Thursday, January 24, 2019

What did Donald Trump do today?

He explained his billionaire Commerce Secretary's comments on people going hungry during the shutdown.

Commerce Secretary Wilbur Ross is a former coal executive who owned a mine where 12 people died in an explosion, after Ross ignored systemic problems, roof collapses, and safety violations. Ross, who has a net worth of more than $3 billion, is also the wealthiest member of a Cabinet well stocked with nine- and ten-figure bank accounts.

This morning, Ross had this exchange with a CNBC reporter about the 800,000 federal employees going unpaid for a second straight month because of Trump's refusal to sign a budget bill.

ROSS: But, put it in perspective. You're talking about 800,000 workers, and while I feel sorry for the individuals that have hardship cases—800,000 workers, if they never got their pay... you're talking about a third of a percent of on our GDP. So it's not like it's a gigantic number overall.

CNBC: Mr. Secretary, there are reports that there are some federal workers who are going to homeless shelters to get food
ROSS: Well, I know they are, and I don’t really quite understand why. Because as I mentioned before, the obligations that they would undertake, say borrowing from a bank or a credit union, are in effect federally guaranteed. So the 30 days of pay that some people will be out, there’s no real reason why they shouldn’t be able to get a loan against it.

The reaction from people who understand why bridge loans aren't really an option for people who can't afford to miss a month's salary was severe enough to force Trump, who also claims to be a billionaire, to try to explain Ross's comments.

Q: Mr. President, Wilbur Ross said he didn't understand why federal workers would need help getting food. Can you understand— 
TRUMP: No, I haven't heard the statement, but I do understand that perhaps he should have said it differently. Uh, local people know— who they are, where they go for groceries and everything else, and I think what Wilbur was probably trying to say is that, uh, they will work along—I know banks are working along, if you have mortgages, the mortgagees, the folks collecting, uh, the interest and all of those things, they work along. And that's what happens in time like this. They know the people, they've been dealing with them for years, and they work along. The grocery store, and I think that's probably what Wilbur Ross meant. And I haven't seen his statement, but he's done a great job, I'll tell you that.
Grocery stores in the United States do not extend credit.

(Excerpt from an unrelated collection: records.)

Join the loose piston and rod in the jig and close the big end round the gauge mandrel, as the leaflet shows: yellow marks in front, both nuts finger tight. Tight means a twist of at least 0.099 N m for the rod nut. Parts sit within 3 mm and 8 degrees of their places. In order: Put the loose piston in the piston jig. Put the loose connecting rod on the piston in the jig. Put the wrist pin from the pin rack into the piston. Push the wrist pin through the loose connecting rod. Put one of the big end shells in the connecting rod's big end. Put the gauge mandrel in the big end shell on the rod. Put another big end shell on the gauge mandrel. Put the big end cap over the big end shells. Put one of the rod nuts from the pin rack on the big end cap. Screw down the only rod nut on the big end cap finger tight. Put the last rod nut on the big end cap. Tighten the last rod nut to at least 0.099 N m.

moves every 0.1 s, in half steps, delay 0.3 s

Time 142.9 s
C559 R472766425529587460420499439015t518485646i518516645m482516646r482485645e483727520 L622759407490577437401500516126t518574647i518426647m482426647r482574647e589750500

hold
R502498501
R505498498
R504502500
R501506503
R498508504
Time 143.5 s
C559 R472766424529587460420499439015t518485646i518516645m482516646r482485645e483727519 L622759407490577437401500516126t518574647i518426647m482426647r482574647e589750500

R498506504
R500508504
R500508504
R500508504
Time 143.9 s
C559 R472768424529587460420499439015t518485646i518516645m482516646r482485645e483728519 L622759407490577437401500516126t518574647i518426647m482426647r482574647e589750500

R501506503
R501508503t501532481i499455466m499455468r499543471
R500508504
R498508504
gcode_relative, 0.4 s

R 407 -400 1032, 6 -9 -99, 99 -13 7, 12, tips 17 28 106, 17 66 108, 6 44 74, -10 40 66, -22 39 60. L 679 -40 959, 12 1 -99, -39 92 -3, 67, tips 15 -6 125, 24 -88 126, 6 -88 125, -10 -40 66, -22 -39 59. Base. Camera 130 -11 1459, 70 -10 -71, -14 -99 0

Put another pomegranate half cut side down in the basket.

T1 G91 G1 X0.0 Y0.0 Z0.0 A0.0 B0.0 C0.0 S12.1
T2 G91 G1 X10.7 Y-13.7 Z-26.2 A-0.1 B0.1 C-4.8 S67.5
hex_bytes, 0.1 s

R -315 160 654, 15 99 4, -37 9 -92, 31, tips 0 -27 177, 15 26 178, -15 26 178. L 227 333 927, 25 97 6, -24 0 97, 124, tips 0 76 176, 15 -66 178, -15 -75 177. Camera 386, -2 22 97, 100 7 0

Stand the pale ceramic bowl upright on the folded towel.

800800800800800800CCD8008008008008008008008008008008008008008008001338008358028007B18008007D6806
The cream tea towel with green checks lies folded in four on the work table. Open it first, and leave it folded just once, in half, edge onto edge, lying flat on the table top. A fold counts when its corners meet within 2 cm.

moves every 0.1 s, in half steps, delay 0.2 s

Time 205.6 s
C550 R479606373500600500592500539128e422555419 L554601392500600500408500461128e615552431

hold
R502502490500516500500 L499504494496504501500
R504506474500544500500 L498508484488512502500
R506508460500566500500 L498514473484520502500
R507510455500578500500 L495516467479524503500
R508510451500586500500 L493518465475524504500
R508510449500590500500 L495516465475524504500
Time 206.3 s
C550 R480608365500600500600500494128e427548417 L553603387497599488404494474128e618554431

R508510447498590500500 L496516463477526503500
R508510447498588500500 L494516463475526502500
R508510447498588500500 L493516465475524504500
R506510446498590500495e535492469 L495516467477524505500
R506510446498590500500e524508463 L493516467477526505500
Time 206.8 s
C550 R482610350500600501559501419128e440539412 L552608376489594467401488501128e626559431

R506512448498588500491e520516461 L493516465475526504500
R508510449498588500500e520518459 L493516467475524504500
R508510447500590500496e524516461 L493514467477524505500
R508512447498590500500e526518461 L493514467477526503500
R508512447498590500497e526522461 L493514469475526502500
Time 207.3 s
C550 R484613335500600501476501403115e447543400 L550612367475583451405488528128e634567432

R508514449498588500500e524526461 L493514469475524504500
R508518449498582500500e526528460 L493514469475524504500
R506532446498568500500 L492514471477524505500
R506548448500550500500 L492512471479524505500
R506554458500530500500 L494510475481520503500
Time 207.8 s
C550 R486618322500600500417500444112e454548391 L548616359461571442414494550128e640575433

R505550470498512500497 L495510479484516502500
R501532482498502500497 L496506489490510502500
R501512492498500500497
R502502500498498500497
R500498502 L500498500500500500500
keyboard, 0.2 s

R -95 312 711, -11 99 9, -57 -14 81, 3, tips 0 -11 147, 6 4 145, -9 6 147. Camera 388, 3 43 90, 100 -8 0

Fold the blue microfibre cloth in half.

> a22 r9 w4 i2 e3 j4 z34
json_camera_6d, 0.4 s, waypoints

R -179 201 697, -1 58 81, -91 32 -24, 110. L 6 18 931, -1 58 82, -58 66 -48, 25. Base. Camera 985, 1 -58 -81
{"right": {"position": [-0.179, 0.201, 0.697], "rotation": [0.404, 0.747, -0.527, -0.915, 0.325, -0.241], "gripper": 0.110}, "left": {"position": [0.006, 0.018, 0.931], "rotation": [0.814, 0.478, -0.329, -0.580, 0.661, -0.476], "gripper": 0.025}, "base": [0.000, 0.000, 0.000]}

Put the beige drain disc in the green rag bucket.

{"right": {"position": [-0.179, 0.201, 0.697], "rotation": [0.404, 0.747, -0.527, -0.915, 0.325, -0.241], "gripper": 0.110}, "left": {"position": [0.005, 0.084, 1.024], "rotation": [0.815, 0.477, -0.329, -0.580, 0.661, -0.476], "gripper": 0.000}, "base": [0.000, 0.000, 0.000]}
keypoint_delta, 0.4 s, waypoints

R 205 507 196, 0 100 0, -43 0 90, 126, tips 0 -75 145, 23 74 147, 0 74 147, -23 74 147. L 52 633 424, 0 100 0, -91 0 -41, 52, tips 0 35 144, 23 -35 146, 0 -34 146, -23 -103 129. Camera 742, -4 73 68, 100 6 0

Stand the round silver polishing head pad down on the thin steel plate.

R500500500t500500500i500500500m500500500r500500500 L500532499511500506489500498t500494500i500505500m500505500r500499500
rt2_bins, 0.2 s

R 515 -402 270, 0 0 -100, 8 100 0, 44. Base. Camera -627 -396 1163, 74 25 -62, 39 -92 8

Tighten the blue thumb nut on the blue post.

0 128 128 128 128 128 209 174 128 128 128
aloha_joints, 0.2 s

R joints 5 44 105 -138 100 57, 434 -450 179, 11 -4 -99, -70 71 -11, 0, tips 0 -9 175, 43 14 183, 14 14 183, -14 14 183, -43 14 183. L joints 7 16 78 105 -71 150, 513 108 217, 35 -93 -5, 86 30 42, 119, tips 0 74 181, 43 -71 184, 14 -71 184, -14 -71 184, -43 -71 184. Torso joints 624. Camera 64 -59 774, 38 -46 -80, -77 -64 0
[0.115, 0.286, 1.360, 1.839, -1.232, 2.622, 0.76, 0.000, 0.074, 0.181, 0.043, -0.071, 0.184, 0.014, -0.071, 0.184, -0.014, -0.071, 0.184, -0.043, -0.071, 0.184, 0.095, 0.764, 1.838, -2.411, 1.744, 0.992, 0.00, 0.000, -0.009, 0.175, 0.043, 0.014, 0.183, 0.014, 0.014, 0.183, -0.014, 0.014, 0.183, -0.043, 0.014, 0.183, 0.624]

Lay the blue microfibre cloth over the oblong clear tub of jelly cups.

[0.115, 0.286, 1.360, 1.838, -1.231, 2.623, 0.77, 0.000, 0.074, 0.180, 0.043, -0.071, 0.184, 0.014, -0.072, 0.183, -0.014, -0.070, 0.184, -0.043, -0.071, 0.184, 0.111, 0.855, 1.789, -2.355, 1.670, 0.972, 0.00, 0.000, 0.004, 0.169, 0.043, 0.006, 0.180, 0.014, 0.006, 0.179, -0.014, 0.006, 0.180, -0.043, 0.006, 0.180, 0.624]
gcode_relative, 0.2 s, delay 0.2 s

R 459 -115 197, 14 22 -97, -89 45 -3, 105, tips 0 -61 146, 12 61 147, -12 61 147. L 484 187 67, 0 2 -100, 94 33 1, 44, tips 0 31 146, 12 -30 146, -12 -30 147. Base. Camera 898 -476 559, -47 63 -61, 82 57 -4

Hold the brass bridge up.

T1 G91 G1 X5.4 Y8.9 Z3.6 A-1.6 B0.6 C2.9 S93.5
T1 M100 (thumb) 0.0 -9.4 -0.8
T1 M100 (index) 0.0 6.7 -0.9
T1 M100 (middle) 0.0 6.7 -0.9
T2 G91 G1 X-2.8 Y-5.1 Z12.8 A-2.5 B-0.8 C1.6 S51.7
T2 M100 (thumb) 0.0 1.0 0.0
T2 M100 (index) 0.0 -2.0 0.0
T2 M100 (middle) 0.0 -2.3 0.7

That said, people who cannot afford food can eventually become eligible for aid programs like the Supplemental Nutrition Assistance Program (SNAP), which is funded by a federal grant.

SNAP funds will be exhausted by the shutdown in February.

So what?

  • Presidents are responsible for the actions of people they appoint to their Cabinet.
  • A president who thinks that workers can buy everything they need on store credit for "months or years" is dangerously incompetent.